Under the Terrorism Act, the men could be detained for up to nine hours while immigration staff or police verify their details.
Former Beirut hostage Terry Waite has condemned the US for breaching human rights in holding the men in Cuba without trial.
Speaking in the US, Home Secretary David Blunkett indicated four other UK detainees would probably face trial in the US as they had been picked up "in the combat zone" in Afghanistan.
The four remaining men are Feroz Abbasi, 23, Richard Belmar, 23, and Martin Mubanga, 29, all from London, plus Moazzam Begg, 36, from Birmingham.
Mr Blunkett said: "The evidence that has been picked up is best used in the US, not in Britain, because the people who evaluated that evidence, who heard that evidence, are of course those who were present and have been involved with the interrogation process."
'Kangaroo courts'
But he stressed the British government had made representations to the US about how they were dealt with.
Fair Trials Abroad said Mr Blunkett's speech signalled the end to British opposition to the "kangaroo courts" proposed by the US.

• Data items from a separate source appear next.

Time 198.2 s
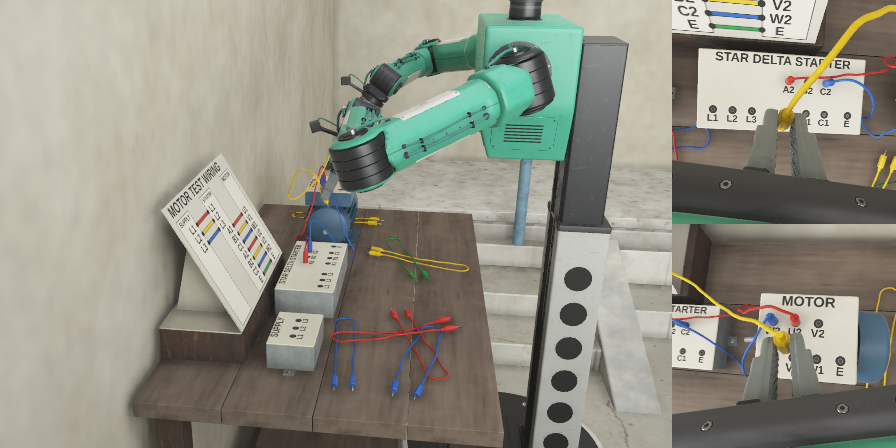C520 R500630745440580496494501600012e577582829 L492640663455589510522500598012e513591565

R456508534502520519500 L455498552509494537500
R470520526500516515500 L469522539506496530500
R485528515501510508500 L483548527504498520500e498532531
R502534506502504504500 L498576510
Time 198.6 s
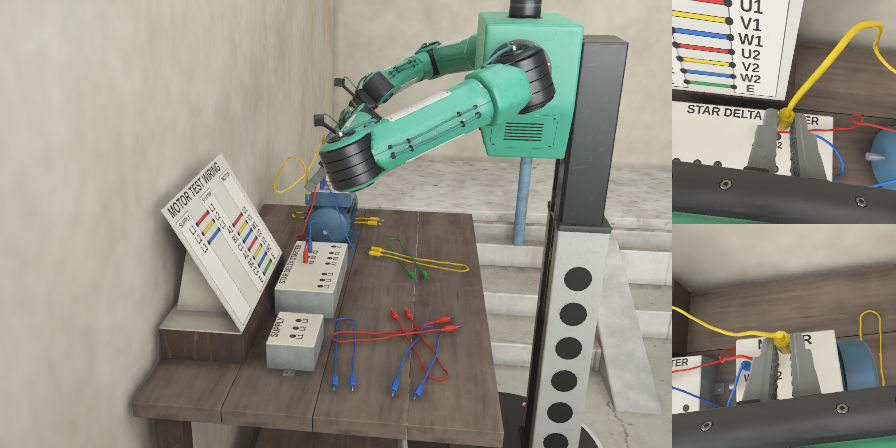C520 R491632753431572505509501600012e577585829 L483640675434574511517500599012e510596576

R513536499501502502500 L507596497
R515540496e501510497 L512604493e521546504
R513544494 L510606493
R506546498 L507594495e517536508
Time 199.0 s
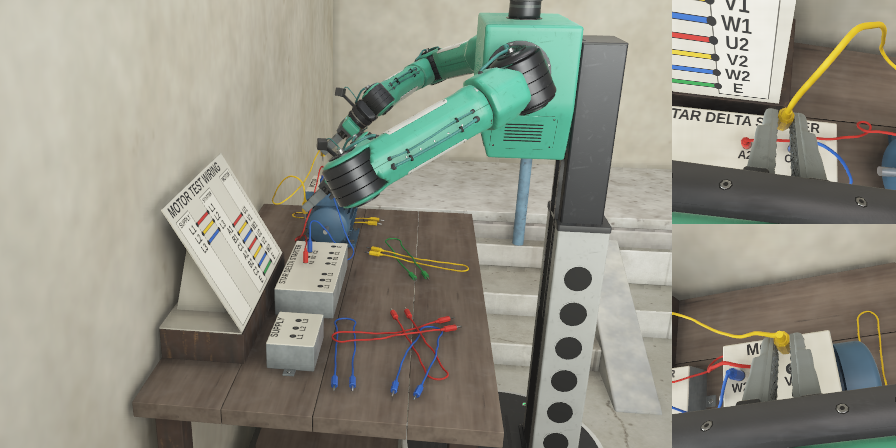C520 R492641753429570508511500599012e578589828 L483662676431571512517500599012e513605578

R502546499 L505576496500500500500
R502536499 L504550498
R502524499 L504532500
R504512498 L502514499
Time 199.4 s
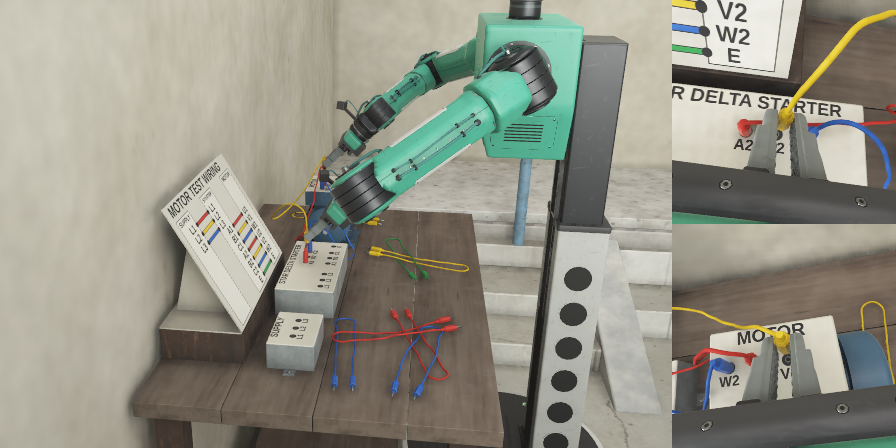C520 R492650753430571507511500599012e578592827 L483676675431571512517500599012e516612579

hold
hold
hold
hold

"The evidence given by officials can, of course, be given anywhere in the
world," lawyer Stephen Jakobi said.
"The Guantanamo kangaroo procedures would give a far better chance of the
innocent being convicted."
Families' wait
Solicitor Greg Powell, who is representing Ruhal Ahmed, confirmed his client, who he has never met, would be taken to Paddington Green police station in London for questioning.
Police might exercise their powers of arrest with some of the men, in which case they would be transferred to a high-security police station and could be held in custody for days.
Shanaz Ahmed, whose elder brother Ruhal is one of the Britons expected to
return, said the family had not yet been contacted by officials.
"We will have to wait and see," she said.
The local MP for the three men from Tipton, Adrian Bailey, said police would be "quite justified" in detaining them for more questioning.
West Bromwich West member Adrian Bailey said there were "issues" to be
addressed about why the three - Asif Iqbal, Shafiq Rasul and Ruhal Ahmed - were in Afghanistan three years ago.
"There are issues about how they got there, which we need to know in order to
ensure that other young Muslim males do not follow that route," he told the BBC.
Jamal Udine's sister, Maxine Fiddler, spoke of her relief: "Are you happy or are you going to celebrate? No, no, I'm just relieved that he's actually out of Cuba."